Rather than as a replacement for cash, a digital euro would "complement" traditional money and provide an alternative to "private digital currencies" for EU citizens. This, she told the EU Parliament on Monday, would "ensure that sovereign money remains at the core of European payment systems."
The comments come a month after Lagarde said Europe is losing ground in payments innovation and signals a continued skeptical line over private “stablecoins” like Libra.
Elsewhere, ECB officials wrote the term stablecoin is “misleading,” adding the term “should be replaced by a choice of terminology to shift the emphasis away from the issuer’s promise of stability.”
Market intel
Follow the leader
Bitcoin (BTC) is once again taking cues from the stock markets and prices may fall below $10,000 if equities see further sell-off, according to analysts.

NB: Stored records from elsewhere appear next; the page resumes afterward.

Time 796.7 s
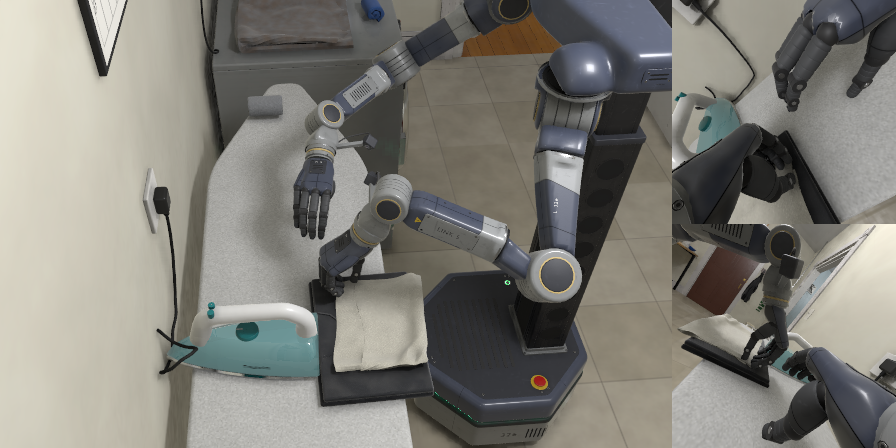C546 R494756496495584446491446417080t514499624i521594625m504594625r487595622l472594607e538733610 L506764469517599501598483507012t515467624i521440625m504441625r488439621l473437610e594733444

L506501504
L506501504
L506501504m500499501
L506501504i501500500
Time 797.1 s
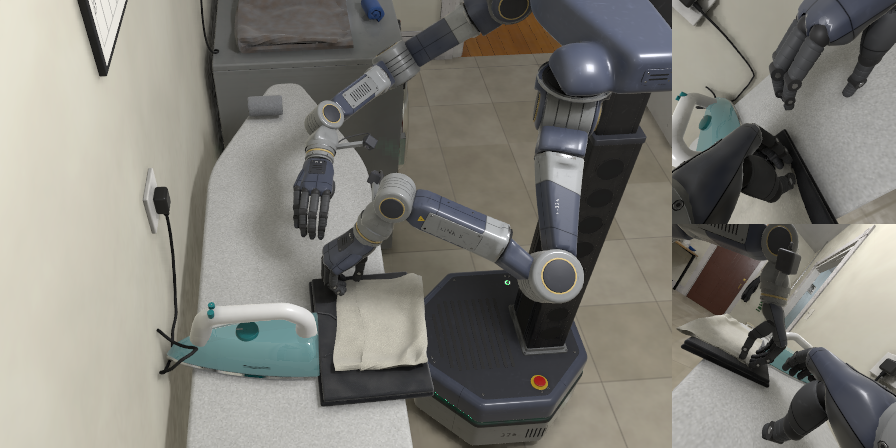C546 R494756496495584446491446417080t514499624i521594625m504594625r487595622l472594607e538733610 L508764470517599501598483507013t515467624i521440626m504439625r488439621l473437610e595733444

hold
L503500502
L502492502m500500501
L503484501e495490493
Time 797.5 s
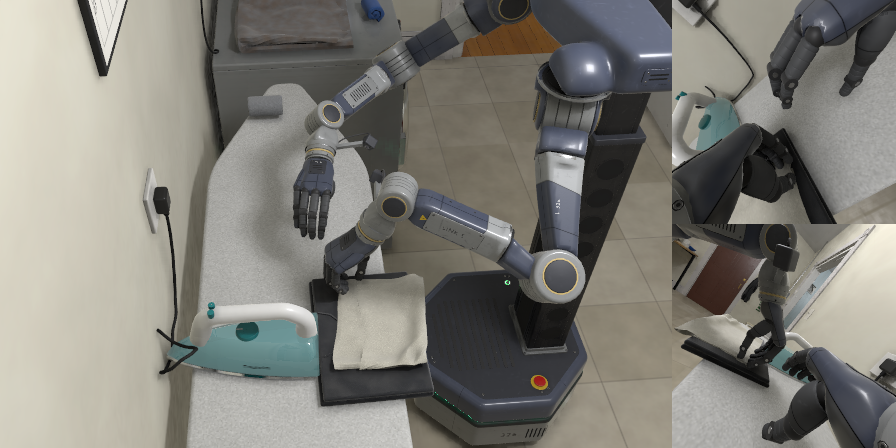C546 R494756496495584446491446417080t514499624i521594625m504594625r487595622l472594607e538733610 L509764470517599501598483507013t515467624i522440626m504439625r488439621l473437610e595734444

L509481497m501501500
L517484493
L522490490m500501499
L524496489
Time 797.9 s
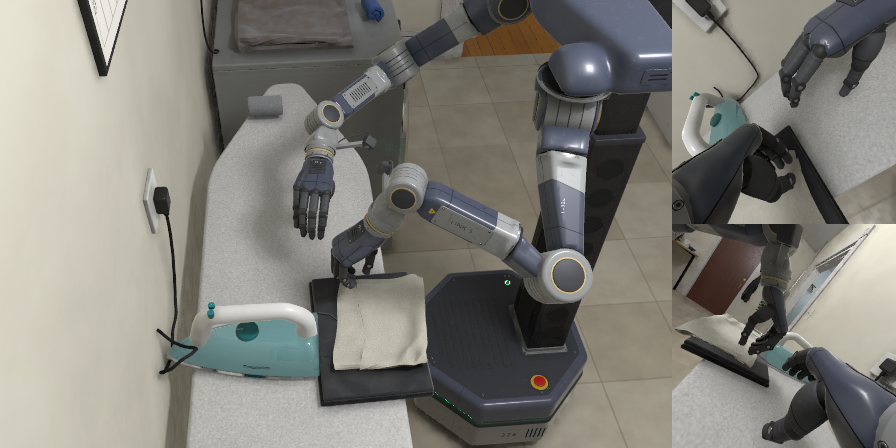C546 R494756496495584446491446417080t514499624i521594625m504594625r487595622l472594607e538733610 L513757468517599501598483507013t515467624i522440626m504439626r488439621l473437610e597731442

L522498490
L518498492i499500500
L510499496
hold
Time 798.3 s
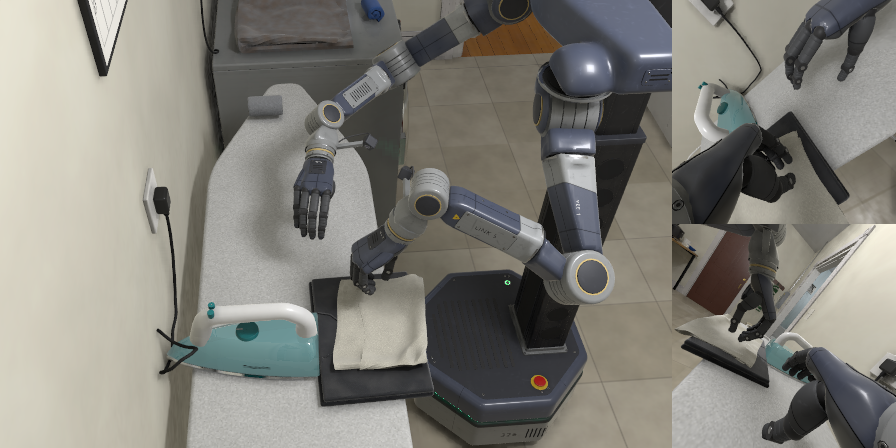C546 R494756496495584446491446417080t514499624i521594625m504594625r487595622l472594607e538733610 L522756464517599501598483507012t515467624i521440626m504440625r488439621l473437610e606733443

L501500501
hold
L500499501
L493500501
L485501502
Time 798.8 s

The top cryptocurrency fell by 4.5% on Monday to register its biggest single-day decline since Sept. 4. That came as global stock markets nursed sharp losses and the safe-haven U.S. dollar gained ground on renewed coronavirus fears and uncertainty over the 2020 U.S. election. "Sustained risk-off in broader equity markets will lead to heavy offers across major cryptocurrencies," Matthew Dibb, Stack Funds' co-founder and COO, told CoinDesk. "Bitcoin may revisit September lows [around $9,870]."
Op-ed
Activism
Jeff Dorman, a CoinDesk columnist and chief investment officer at Arca, argues that activist investors can help the digital assets industry mature. “The digital assets ecosystem needs to adopt the best practices of traditional finance. A strong governance system is one element that will help keep companies in this space on track and will hold them accountable,” he writes.
Podcast corner
Banks care?
The FinCEN Files, a leaked cache of more than 2,000 suspicious activity reports (SARs) filed by banks with the U.S .Financial Crimes Enforcement Network, show that banks are happy to file their reports and then keep on banking likely money launderers, NLW argues.